Fotograma de Solaris Este libro surgió a lo largo de los años Por eso me - photo 1

Fotograma de Solaris

Este libro surgió a lo largo de los años. Por eso me parece especialmente necesario hacer un balance de todo lo dicho con la perspectiva de hoy.

En primer lugar, este libro, por supuesto, no tiene la coherencia propia de un libro escrito «de un tirón». Por otra parte, lo considero como una especie de diario que revela todos los pasos de aquellos problemas con los que comenzó y se mantiene mi trabajo en el cine.

Hoy me parece menos importante reflexionar sobre el arte en sí o sobre la función de la cinematografía. Más importante me parece la vida. Pues un artista que no sea consciente del sentido que ésta tiene, difícilmente podrá expresar algo sustancial.

Y como no quiero definir sólo mis tareas como artista, sino sobre todo como persona, aquí también tengo que afrontar la cuestión de cuál es la situación en que se encuentra nuestra civilización. La cuestión por la responsabilidad personal del individuo frente al proceso histórico en que participa.

Tengo la impresión de que en nuestra época se está acabando una etapa histórica marcada por los «inquisidores», los líderes y demás «personalidades extraordinarias» dominadas por la idea de configurar una sociedad más justa y organizaría de acuerdo con unos objetivos. Intentaron dirigir la conciencia de las masas, comprometerlas con nuevas reflexiones ideológicas y sociales y, en nombre de la felicidad para la mayoría del pueblo, llamarlas a renovar las formas de organización de la vida. Ya Dostoievski ponía en guardia frente a los «inquisidores» que quieren tomar sobre sí la responsabilidad de la felicidad de otras personas. Y nosotros hemos vivido cómo el conseguir los intereses de una clase o de un grupo que hablaba de los intereses de la humanidad o del «bien común» se oponía de forma crasa a los intereses de un individuo tortuosamente enajenado por la sociedad.

En el fondo, todo el proceso de civilización no le trajo al hombre otra cosa que ofertas de caminos cada vez «mejores» para salvar el mundo y para mejorar su situación, caminos que iban saliendo de las cabezas de los ideólogos y los políticos. Para poder adaptarse a las grandes transformaciones, unos pocos tenían que olvidarse de sus propios pensamientos, para —de cara al exterior— adaptarse a las directivas propuestas. Bajo las condiciones de una actuación dinámica en lo externo, en pro del «progreso», para asegurar el futuro de la humanidad, el hombre ha ido olvidando su propia individualidad, perdida en esa dinámica general. Pensando en los intereses de todos, el hombre ha perdido el interés por sí mismo. Ha perdido lo que Cristo enseñaba en su mandato: «Amarás al prójimo como a ti mismo». Supongo que esto quiere decir que hay que amarse tanto que uno descubra y respete dentro de sí ese elemento divino, más allá de lo personal, que hay en él y que le hace capaz de superar sus intereses privados, sus ansias de posesión, y de vivir una entrega sin cálculos y un amor al prójimo. Pero todo esto presupone una verdadera conciencia del propio valor, la conciencia de una verdad profunda: de que el «yo», que forma el centro de mi vida terrena, tiene un valor objetivo y un significado, cuando tiende a la perfección espiritual y se libera de ambiciones egocéntricas. El interés por el propio yo, es decir, la lucha por la propia alma, presupone una enorme decisión y colosales esfuerzos. Es mucho más fácil abandonarse en el campo ético y moral que liberarse, siquiera sea mínimamente, de intereses egocéntricos y pragmáticos.
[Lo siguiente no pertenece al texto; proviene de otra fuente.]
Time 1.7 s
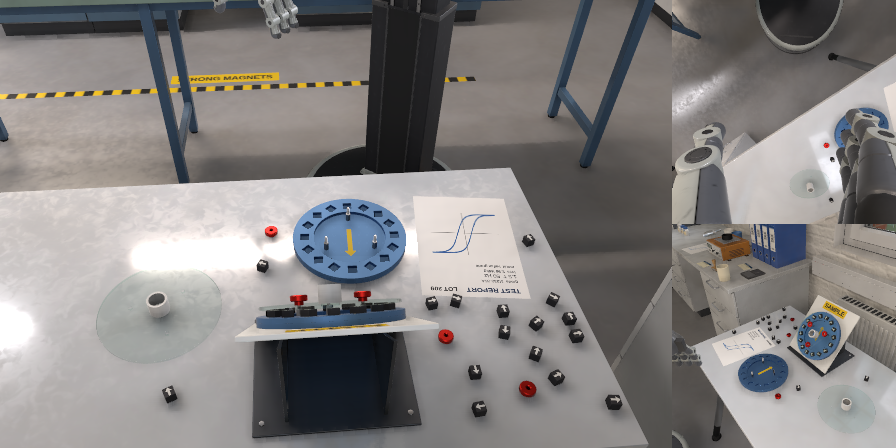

En ese caso, las relaciones entre las personas adquieren el cariz siguiente: nadie se exige nada, todo el mundo se despide de sus propias exigencias éticas y abandona sus propios derechos en manos de los demás, de la humanidad. Y de los demás se espera que se adapten y se sacrifiquen, que participen en la edificación del futuro, mientras que uno mismo no quiere saber nada de ese proceso y no se hace responsable del curso del mundo. Se encuentran miles de motivos para sentirse dispensado de ello, para no tener que sacrificar los propios intereses egoístas en aras de tareas más altas, más generales. Nadie tiene el deseo y la audacia de mirar serenamente la propia vida, la responsabilidad que tiene para con su vida y con su alma.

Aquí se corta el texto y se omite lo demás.